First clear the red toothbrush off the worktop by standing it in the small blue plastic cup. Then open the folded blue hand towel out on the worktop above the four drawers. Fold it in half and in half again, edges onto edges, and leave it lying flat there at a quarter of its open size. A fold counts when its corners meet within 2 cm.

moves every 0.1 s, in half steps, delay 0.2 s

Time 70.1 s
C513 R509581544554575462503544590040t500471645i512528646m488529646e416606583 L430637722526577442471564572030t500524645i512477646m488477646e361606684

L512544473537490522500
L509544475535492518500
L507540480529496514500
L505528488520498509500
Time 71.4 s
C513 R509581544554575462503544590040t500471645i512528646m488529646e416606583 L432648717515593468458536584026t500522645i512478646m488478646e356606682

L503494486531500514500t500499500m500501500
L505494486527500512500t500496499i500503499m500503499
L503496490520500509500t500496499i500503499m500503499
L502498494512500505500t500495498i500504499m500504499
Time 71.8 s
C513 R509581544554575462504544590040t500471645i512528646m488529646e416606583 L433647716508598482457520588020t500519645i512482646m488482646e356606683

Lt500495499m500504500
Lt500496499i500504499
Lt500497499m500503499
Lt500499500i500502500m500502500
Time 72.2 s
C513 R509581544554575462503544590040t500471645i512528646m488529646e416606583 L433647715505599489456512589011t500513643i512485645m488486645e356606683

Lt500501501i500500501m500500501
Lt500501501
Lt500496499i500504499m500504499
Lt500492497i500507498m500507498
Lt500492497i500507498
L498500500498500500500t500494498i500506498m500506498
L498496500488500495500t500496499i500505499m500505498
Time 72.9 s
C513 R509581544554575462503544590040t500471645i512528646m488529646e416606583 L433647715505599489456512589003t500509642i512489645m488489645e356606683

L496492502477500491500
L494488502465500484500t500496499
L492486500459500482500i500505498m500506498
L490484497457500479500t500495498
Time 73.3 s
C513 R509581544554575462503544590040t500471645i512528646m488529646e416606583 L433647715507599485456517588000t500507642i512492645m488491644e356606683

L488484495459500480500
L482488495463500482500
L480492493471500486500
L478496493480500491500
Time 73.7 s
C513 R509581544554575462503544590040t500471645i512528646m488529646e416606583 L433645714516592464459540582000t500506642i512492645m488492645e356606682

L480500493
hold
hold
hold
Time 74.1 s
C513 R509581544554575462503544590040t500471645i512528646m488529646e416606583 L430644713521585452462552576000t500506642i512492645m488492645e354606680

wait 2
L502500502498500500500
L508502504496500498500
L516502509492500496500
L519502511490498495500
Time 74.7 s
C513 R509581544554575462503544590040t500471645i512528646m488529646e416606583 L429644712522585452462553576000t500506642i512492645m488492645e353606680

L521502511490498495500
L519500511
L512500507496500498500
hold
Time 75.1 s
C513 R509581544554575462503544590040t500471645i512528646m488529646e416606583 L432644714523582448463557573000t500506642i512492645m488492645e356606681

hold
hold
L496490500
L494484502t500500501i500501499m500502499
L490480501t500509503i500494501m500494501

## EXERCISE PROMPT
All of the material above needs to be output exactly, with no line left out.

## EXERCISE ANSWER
First clear the red toothbrush off the worktop by standing it in the small blue plastic cup. Then open the folded blue hand towel out on the worktop above the four drawers. Fold it in half and in half again, edges onto edges, and leave it lying flat there at a quarter of its open size. A fold counts when its corners meet within 2 cm.

moves every 0.1 s, in half steps, delay 0.2 s

Time 70.1 s
C513 R509581544554575462503544590040t500471645i512528646m488529646e416606583 L430637722526577442471564572030t500524645i512477646m488477646e361606684

L512544473537490522500
L509544475535492518500
L507540480529496514500
L505528488520498509500
Time 71.4 s
C513 R509581544554575462503544590040t500471645i512528646m488529646e416606583 L432648717515593468458536584026t500522645i512478646m488478646e356606682

L503494486531500514500t500499500m500501500
L505494486527500512500t500496499i500503499m500503499
L503496490520500509500t500496499i500503499m500503499
L502498494512500505500t500495498i500504499m500504499
Time 71.8 s
C513 R509581544554575462504544590040t500471645i512528646m488529646e416606583 L433647716508598482457520588020t500519645i512482646m488482646e356606683

Lt500495499m500504500
Lt500496499i500504499
Lt500497499m500503499
Lt500499500i500502500m500502500
Time 72.2 s
C513 R509581544554575462503544590040t500471645i512528646m488529646e416606583 L433647715505599489456512589011t500513643i512485645m488486645e356606683

Lt500501501i500500501m500500501
Lt500501501
Lt500496499i500504499m500504499
Lt500492497i500507498m500507498
Lt500492497i500507498
L498500500498500500500t500494498i500506498m500506498
L498496500488500495500t500496499i500505499m500505498
Time 72.9 s
C513 R509581544554575462503544590040t500471645i512528646m488529646e416606583 L433647715505599489456512589003t500509642i512489645m488489645e356606683

L496492502477500491500
L494488502465500484500t500496499
L492486500459500482500i500505498m500506498
L490484497457500479500t500495498
Time 73.3 s
C513 R509581544554575462503544590040t500471645i512528646m488529646e416606583 L433647715507599485456517588000t500507642i512492645m488491644e356606683

L488484495459500480500
L482488495463500482500
L480492493471500486500
L478496493480500491500
Time 73.7 s
C513 R509581544554575462503544590040t500471645i512528646m488529646e416606583 L433645714516592464459540582000t500506642i512492645m488492645e356606682

L480500493
hold
hold
hold
Time 74.1 s
C513 R509581544554575462503544590040t500471645i512528646m488529646e416606583 L430644713521585452462552576000t500506642i512492645m488492645e354606680

wait 2
L502500502498500500500
L508502504496500498500
L516502509492500496500
L519502511490498495500
Time 74.7 s
C513 R509581544554575462503544590040t500471645i512528646m488529646e416606583 L429644712522585452462553576000t500506642i512492645m488492645e353606680

L521502511490498495500
L519500511
L512500507496500498500
hold
Time 75.1 s
C513 R509581544554575462503544590040t500471645i512528646m488529646e416606583 L432644714523582448463557573000t500506642i512492645m488492645e356606681

hold
hold
L496490500
L494484502t500500501i500501499m500502499
L490480501t500509503i500494501m500494501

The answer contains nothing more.